Client only connects 50% of the time using TLS and doesn't reconnect

basedwon commented 2 years ago

Client only connects 50% of the time using TLS and doesn't reconnect. I can't seem to catch the error to force a reconnect. Looking through the source code it looks like you might not be catching errors from the isomorphic ws to initiate the reconnection process. This is a major problem because most sites will be using TLS and this makes connecting to the network a very inconsistent and unreliable action.

basedwon commented 2 years ago

Here's my not-so-good work around, sometimes connects twice

let timer
const connect = () => {
  clearTimeout(timer)
  const client = new nkn.Client()
  timer = setTimeout(connect, 2000)
  return new Promise((resolve, reject) => {
    client.onConnect((data) => {
      clearTimeout(timer)
      resolve(client)
    })
  })
}
const client = await connect()

yilunzhang commented 2 years ago

The issue you got is because the node does not support https, therefore reconnect doesn't help.

Not every node supports https because it needs a certificate issued by CA, only support port 443 (due to let's encrypt restriction), and root privilege (to open port 443). We are trying our best to let as many nodes support https as possible, but in the end it's still up to the node providers.

Supporting https is generally a pain for decentralized node because the whole logic of https is centralized: it needs to use a (sub)domain, which relies a centralized name server to resolve to IP address; and it needs a CA, which is issued by a centralized CA (and often not free); it relies on browser to verify the certificate, which can block the domain at any time.

There are a few solutions to this:

The most decentralized solution is to avoid https context, like using ipfs to host app, or making it a browser extension.
Use multiclient, which which create multiple client under the hood. It will work as long as at least one client connects to https successfully. Actually we always recommend using multiclient for better latency, reliability, and more features (e.g. session). By default a multiclient creates 4 clients, but you can use more if you want..

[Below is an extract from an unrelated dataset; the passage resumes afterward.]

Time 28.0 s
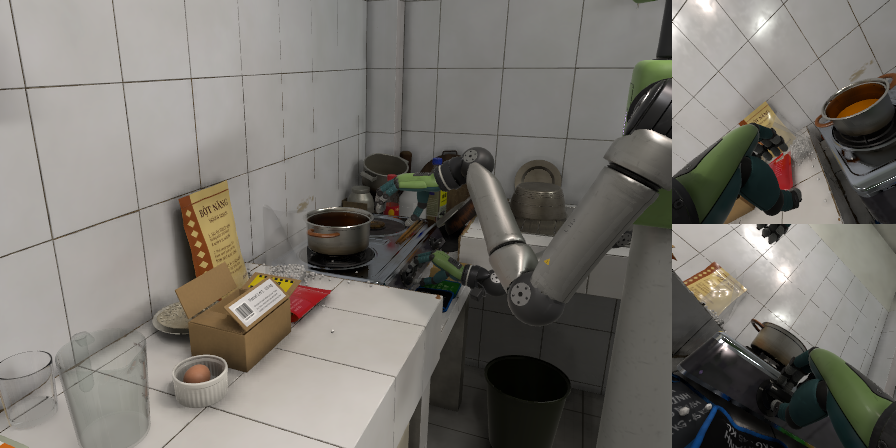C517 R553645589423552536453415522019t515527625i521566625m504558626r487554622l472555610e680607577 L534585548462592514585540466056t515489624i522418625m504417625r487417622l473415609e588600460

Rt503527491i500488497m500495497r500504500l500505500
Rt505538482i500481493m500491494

basedwon commented 2 years ago

Ok, that makes sense. I was trying to make it work with both single and multiclient mode. But I guess I can just use multi if that's what you'd recommend. Would there be a way to catch the failed connection as an error? It seems like even with multi client mode, you'd still want to ensure a certain minimum number of connected nodes. Otherwise, I could use the timeout to achieve this.

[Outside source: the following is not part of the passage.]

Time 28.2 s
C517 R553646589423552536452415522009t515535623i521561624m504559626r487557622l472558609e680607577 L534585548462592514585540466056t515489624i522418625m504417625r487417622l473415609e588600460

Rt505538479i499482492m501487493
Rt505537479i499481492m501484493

And I do agree with you regarding TLS and its centralized nature. I'm not a fan actually, and that's part of what I like about NKN, that it gives you a truly e2ee wire/transport. But then all the users like to see that green lock in their URL bar, so, it's a double edged sword

Thanks for your prompt and thorough response @yilunzhang

yilunzhang commented 2 years ago

Currently there is only event for successful connection but not failure because client will always try to reconnect, so a "failed" client just means not connected yet, and it might become connected later.

For multiclient, a connected event will be triggered when at least one client is connected. If you want to see the state of each client, you can use multiclient.clients to get underlying clients, and check their isReady state. You can find more more information about what attributes/methods are available at https://docs.nkn.org/nkn-sdk-js/

basedwon commented 2 years ago

I guess that's the problem I'm having though, is that if connection fails it never tries again. Which is why I'm setting that timeout to retry. It's not really a blocker because I can just use the multi-client (although I haven't tested that yet). But I'd think you could put the connection inside a try/catch block and then emit a "failed" event if connection fails. Then you could set the multi-client to 4 concurrent nodes and it would eventually achieve that even if it has to go through so many nodes that aren't https compatible.

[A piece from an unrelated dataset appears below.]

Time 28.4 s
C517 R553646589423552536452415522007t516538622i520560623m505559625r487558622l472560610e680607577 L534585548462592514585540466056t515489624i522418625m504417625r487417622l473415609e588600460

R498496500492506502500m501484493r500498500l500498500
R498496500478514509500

The main reason I'm doing this with TLS is because I'm working with service workers which require TLS. I would also like to achieve as much parallelism as possible, so if I set the multi-client to 8 I'd like it to connect to 8 nodes. And what happens if all 8 fail? Then it won't connect, and how would I ensure it does connect at all? I'll have to use timeouts to ensure connection. Which seems like a less than desirable solution.

yilunzhang commented 2 years ago

The problem here is that reconnect logic is only triggered when client is first connected to the node. In your case when node doesn't support wss, reconnect will not be triggered because client will try the same node during reconnect (because of DHT topology requirement) and it will fail again.

I think what can be improved is that, when the client fails to connect for the first time (thus reconnect will not be triggered), it can emit a fail event. But if the client has connected to the node and somehow disconnected later (it will try reconnect in this case), it won't emit fail event.

For multiclient it would be tricky. I would prefer a multiclient only emit fail event when ALL of the underlying clients failed. This way fail event consistently means the client/multiclient is no longer usable.

What do you think of it?

basedwon commented 2 years ago

Yes, that's exactly what I'm thinking. My biggest concern is that a client wouldn't connect at all. Getting the full number of parallel nodes isn't a necessity it would just be nice. I can appreciate that doing this with the multi-client could be complex however. But emitting an event for failed connection, whether for the single client node or all of the multi-client nodes would give me/the developer the ability to retry until the on connect event is emitted.

I'm not setup for typescript, but I'd be happy to help implement this if you want. I can still continue working without this feature for now, but I'd really like to have a connection guarantee for each user. I am building a whole platform using NKN as the infrastructure and I want it to be just as reliable as the normal internet. I believe NKN will be a game changer if it can compete in this way. Thanks for your work @yilunzhang

yilunzhang commented 2 years ago

But emitting an event for failed connection, whether for the single client node or all of the multi-client nodes would give me/the developer the ability to retry until the on connect event is emitted.

It should be pretty straightforward to listen for single client connect failed event as well, just add a handler to each client the multiclient creates.

I'm not setup for typescript, but I'd be happy to help implement this if you want.

Really appreciated that! Sadly I didn't check my email on time, and when I saw this I already have it implemented... Will create a PR shortly so you can review and see how it looks to you.

yilunzhang commented 2 years ago

Just created a PR #91 for connect failed handler. The added example code also shows how to listen for connect failed event on each client that a multiclient creates so you can have more control. Please feel free to let me know how it looks to you.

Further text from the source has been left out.